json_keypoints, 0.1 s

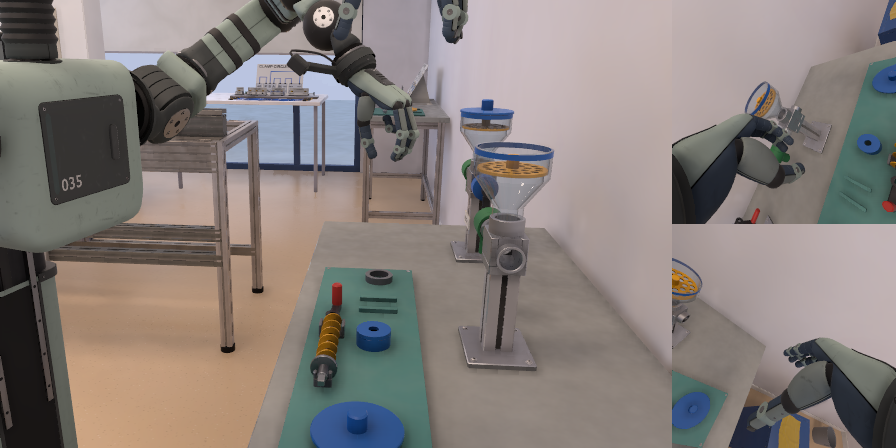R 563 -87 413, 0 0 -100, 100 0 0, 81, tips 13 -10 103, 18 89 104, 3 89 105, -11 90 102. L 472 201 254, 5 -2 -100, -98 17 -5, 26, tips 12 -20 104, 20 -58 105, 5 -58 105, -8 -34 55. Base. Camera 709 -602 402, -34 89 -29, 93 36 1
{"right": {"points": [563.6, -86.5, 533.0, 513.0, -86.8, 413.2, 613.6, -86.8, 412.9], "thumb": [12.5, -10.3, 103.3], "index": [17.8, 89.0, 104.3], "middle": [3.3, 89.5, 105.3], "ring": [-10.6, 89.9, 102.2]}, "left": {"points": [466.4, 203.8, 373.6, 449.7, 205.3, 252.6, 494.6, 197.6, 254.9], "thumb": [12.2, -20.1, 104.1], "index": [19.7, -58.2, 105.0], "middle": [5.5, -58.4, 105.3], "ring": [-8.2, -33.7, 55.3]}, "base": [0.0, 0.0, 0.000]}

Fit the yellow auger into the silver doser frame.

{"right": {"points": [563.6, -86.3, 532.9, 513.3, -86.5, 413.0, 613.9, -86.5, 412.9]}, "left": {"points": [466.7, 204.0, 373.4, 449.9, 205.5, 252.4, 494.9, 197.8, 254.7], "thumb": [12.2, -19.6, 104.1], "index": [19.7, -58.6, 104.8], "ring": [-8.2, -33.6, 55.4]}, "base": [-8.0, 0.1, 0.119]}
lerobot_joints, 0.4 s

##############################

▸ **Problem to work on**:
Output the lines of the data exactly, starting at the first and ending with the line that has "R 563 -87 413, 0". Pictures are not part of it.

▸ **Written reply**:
json_keypoints, 0.1 s

R 563 -87 413, 0 0 -100, 100 0 0, 81, tips 13 -10 103, 18 89 104, 3 89 105, -11 90 102. L 472 201 254, 5 -2 -100, -98 17 -5, 26, tips 12 -20 104, 20 -58 105, 5 -58 105, -8 -34 55. Base. Camera 709 -602 402, -34 89 -29, 93 36 1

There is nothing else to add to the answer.